Girls’ education in Afghanistan | Top Taliban leader promises ‘good news’

(Washington) Taliban-appointed Interior Minister Sirajuddin Haqqani on Monday promised “very good news” for “very soon” about a return of girls to secondary schools in Afghanistan, in a rare interview with the American channel CNN International.

Posted at 3:10 p.m.

At the end of March, the Taliban, in power since the withdrawal of American forces in August, closed high schools and colleges for girls, just hours after their reopening, which had been announced for a long time.
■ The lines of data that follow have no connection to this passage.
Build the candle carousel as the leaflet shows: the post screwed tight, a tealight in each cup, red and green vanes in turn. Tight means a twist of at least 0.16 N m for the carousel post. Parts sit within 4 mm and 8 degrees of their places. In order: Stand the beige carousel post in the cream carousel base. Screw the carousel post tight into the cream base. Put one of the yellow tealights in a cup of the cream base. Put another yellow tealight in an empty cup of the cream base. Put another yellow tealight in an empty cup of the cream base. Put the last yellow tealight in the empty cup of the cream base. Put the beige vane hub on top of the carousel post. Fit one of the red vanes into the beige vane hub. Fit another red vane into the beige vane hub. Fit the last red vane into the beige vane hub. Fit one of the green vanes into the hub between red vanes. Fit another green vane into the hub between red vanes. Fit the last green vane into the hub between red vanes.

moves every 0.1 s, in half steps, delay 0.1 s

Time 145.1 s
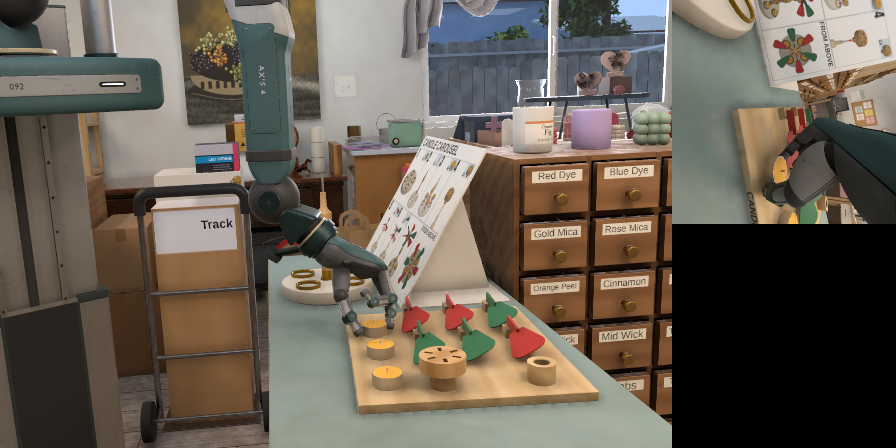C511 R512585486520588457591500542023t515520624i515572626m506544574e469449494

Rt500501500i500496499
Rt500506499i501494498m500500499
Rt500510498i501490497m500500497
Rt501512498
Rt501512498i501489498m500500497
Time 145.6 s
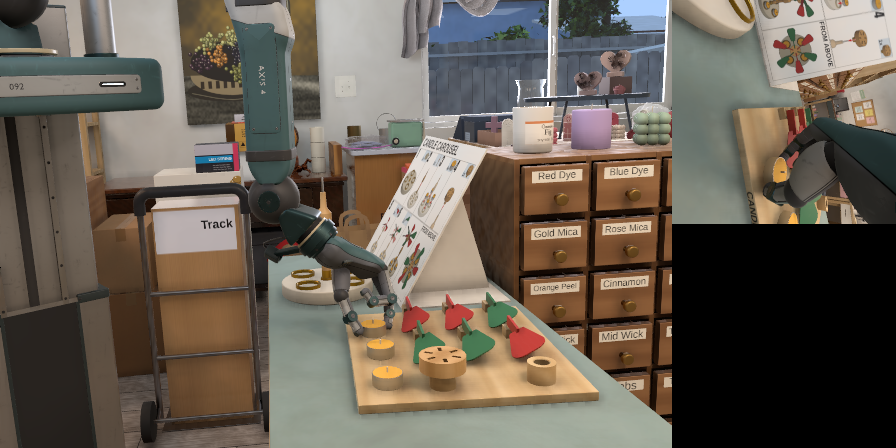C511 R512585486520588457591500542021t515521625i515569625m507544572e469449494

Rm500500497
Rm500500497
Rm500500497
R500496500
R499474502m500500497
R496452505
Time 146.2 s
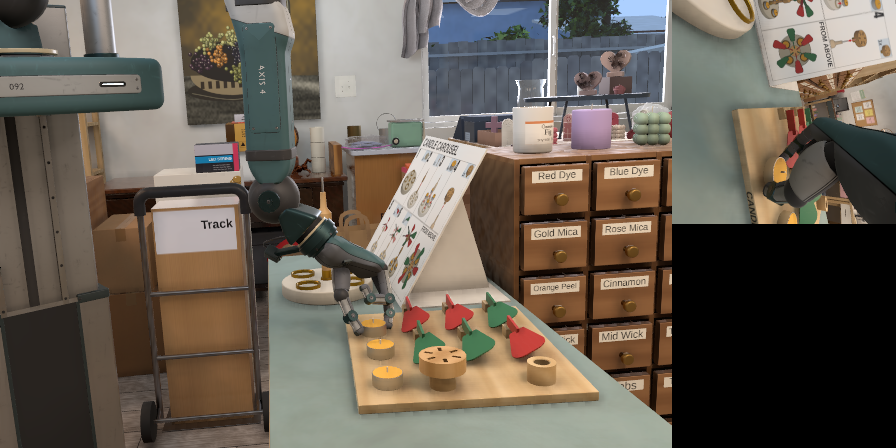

This unexpected reversal, ordered by the supreme leader of the movement and the country, Hibatullah Akhundzada, outraged the international community.

“I would like to make a clarification. No one opposes education for women,” said Sirajuddin Haqqani, long one of the most secretive Taliban leaders, who only showed his face in public for the first time in March.

He argued that girls could already go to class in primary school. “Beyond these levels, work continues on a mechanism” to reopen secondary schools, he added in his first-ever television interview.

“Very soon, you are going to hear very good news about this,” he assured CNN International star reporter Christiane Amanpour.

Sirajuddin Haqqani suggested that this “mechanism” was linked to the dress required for future students, explaining that education should be based on Afghan “culture” and “Islamic rules and principles”, and referring “more broadly » the issue of wearing the hijab.

The Taliban demanded after their return to power that women wear at least a hijab, a scarf covering the head but revealing the face. But since the beginning of May, they have imposed on them the wearing in public of a full veil, preferably the burqa, already compulsory during their first passage to power between 1996 and 2001.

“Someone who entrusts his daughters or his sisters does so on the basis of complete trust. We must create the conditions to guarantee their honor and their safety. We are taking steps to that end,” he said.

The Haqqani network is accused of carrying out some of the most violent attacks perpetrated by the Taliban in Afghanistan in the past 20 years. Sirajuddin Haqqani himself is still on the FBI’s most wanted suspects list, which has promised up to $10 million for any information that could lead to his arrest.